When came across the "Advanced Mathematical Methods in Science and Engineering[1]", I was stuck here $W(z_i)=\det{[a_{ij}]}W(y_i)$ for $W(z_i)$. Since the determinant is just a scalar, it is obviously true $z_i=\det{[a_{ij}]}y_i$...

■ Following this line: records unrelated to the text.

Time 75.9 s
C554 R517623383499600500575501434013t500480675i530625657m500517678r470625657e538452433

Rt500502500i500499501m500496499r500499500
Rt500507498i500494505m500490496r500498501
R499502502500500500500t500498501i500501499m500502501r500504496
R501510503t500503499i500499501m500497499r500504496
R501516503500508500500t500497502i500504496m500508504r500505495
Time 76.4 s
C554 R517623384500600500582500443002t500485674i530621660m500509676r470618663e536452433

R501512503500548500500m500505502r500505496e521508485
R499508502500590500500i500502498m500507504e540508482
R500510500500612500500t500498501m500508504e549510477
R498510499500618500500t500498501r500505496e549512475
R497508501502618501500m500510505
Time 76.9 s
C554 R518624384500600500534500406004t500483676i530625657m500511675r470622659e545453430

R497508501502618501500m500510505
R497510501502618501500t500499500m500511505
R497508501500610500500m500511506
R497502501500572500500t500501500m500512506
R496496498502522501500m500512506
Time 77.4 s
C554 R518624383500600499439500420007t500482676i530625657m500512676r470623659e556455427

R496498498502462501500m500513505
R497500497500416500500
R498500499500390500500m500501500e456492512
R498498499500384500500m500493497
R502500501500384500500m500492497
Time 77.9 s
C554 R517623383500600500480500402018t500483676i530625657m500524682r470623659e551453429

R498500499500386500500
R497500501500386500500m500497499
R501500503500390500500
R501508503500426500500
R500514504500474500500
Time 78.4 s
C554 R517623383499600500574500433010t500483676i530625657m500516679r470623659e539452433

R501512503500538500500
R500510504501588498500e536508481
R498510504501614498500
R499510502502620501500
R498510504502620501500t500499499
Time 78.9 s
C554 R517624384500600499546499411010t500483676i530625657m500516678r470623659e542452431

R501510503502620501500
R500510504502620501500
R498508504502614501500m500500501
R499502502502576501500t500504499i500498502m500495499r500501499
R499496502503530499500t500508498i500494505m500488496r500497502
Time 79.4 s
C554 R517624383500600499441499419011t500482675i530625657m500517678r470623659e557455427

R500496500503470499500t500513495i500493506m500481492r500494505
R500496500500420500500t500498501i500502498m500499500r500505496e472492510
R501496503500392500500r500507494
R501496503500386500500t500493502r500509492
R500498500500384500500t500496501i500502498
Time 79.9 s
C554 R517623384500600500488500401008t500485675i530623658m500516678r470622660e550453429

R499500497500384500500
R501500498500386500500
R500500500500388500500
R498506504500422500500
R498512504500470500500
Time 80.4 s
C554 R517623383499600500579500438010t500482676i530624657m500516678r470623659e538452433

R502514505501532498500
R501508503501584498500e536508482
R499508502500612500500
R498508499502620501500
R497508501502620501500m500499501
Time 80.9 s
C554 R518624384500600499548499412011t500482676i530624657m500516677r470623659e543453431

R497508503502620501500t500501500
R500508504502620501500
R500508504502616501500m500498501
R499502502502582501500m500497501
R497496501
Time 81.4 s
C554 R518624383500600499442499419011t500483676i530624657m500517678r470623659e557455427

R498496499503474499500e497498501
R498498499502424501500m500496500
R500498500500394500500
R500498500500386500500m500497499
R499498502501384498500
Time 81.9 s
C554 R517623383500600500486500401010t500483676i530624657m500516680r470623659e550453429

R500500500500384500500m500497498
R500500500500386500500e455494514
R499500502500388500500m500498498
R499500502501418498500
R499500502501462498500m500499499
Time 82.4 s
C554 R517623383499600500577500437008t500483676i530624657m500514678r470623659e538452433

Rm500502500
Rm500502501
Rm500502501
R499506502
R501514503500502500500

It seems not consistently following the Wronskian's definition $W(f_{1} \cdots f_{n}):=$ \begin{vmatrix} f_{1} & \cdots & f_{n} \\ \vdots & & \vdots \\ f_{1}^{(n-1)} & \cdots & f_{n}^{(n-1)} \end{vmatrix}
take it as linear transformation $$ z = A y $$ where $z= (z_1,...,z_n)^T$, $y= (y_1,...,y_n)^T$ and $T$ is the materix with elements $a_{ij}$ then likewise for the derivatives $$ z^{(k)} = A y^{(k)};\qquad k\in \{0,...,n-1\} $$ we can combinte all of these equation in one matrix equatiuon by denoting the following square matrices $$ Z=\begin{pmatrix}z&z^{(1)}&...&z^{(n-1)}\end{pmatrix} \qquad Y=\begin{pmatrix}y&y^{(1)}&...&y^{(n-1)}\end{pmatrix} $$ in the equation $$ Z = A Y $$ taking the transpose $$ Z^T = \begin{pmatrix} z_{1} & \cdots & z_{n} \\ \vdots & & \vdots \\ z_{1}^{(n-1)} & \cdots & z_{n}^{(n-1)} \end{pmatrix} = \left[\begin{pmatrix} a_{11} & \cdots & a_{1n} \\ \vdots & & \vdots \\ a_{n1} & \cdots & a_{nn} \end{pmatrix}\begin{pmatrix} f_{1} & \cdots & f_{n} \\ \vdots & & \vdots \\ f_{1}^{(n-1)} & \cdots & f_{n}^{(n-1)} \end{pmatrix}\right]^T = Y^TA^T $$ I think you know that $\det(M) = \det(M^T)$, then $$ W(z_i) = \begin{vmatrix} z_{1} & \cdots & z_{n} \\ \vdots & & \vdots \\ z_{1}^{(n-1)} & \cdots & z_{n}^{(n-1)} \end{vmatrix} = \det (Z) = \det (Y^T A^T) = \det (A) \det(Y) = \det(A)\ W(y_i) $$